From now on, the >>>/rec/ board should generally be used for conversations about recovery from NEETism. This is not a hard rule but you are likely to have a better experience.

Seeing as absolutely everyone misread the /hikki/ rules sticky and used it to draw apocalyptic conclusions about the death of all that was good about /n/, here's a less flippant sticky with less room for ambiguity, in the form of a Q&A. We've also made some concessions based on your feedback in thread >>13, which was moved to /sugg/ for being meta.

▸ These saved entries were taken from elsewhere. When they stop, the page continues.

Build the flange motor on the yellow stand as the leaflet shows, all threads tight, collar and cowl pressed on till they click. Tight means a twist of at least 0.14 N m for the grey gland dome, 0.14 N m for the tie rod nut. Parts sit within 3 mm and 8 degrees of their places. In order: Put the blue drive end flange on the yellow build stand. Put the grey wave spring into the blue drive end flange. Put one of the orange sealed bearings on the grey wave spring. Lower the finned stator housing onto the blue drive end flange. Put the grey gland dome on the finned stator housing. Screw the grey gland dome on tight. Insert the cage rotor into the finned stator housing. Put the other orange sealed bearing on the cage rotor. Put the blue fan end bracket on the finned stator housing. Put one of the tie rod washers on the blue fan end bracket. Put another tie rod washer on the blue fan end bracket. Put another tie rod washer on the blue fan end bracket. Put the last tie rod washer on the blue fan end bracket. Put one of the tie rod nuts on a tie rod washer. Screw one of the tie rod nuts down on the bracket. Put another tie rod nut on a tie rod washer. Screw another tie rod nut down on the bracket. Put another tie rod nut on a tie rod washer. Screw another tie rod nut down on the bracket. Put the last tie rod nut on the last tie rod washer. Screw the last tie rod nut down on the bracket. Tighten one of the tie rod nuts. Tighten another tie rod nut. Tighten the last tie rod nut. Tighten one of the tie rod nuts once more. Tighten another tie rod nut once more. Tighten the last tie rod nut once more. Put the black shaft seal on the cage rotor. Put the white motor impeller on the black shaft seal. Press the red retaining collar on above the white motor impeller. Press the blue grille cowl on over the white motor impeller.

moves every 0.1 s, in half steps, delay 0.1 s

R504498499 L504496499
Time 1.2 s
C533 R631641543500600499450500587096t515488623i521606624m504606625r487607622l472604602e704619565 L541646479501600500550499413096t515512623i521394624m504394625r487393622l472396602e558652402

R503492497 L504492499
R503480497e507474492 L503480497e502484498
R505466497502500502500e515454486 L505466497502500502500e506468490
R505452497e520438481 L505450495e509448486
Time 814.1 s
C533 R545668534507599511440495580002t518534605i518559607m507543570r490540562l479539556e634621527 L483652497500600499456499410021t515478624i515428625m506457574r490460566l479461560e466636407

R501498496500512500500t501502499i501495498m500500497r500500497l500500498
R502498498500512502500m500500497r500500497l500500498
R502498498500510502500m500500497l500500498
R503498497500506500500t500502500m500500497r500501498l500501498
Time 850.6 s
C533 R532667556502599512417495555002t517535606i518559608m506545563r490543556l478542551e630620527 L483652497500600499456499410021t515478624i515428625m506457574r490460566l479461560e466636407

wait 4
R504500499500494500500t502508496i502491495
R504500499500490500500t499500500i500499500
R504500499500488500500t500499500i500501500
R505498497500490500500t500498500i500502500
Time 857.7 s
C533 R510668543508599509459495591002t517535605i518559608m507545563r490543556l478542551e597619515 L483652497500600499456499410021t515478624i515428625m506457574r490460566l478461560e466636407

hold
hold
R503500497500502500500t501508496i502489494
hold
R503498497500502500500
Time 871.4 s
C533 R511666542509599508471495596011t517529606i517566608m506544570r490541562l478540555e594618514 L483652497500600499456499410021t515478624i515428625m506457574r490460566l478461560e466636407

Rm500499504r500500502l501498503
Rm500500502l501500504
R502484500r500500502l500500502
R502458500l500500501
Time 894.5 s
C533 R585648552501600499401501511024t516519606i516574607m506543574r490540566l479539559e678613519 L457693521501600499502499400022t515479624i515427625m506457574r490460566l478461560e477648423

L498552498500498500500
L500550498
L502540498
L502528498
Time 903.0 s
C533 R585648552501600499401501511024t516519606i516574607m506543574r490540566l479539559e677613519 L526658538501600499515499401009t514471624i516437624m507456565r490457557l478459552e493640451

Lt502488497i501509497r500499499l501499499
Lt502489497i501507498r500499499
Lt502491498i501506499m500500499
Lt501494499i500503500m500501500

What is allowed on this board? What is its purpose?
On this board you can discuss and request or give advice regarding NEETism, Hikikomoriism, anxieties and social or mental issues arising from these conditions of living, and things closely related to these topics. If you're content with being a NEET at this stage in your life, that's ok, and you won't get in trouble for saying so. The board's primary focus is self-help and advice regarding these issues. Despite rumors, threads looking for help with suicidal feelings or drug addition are also allowed.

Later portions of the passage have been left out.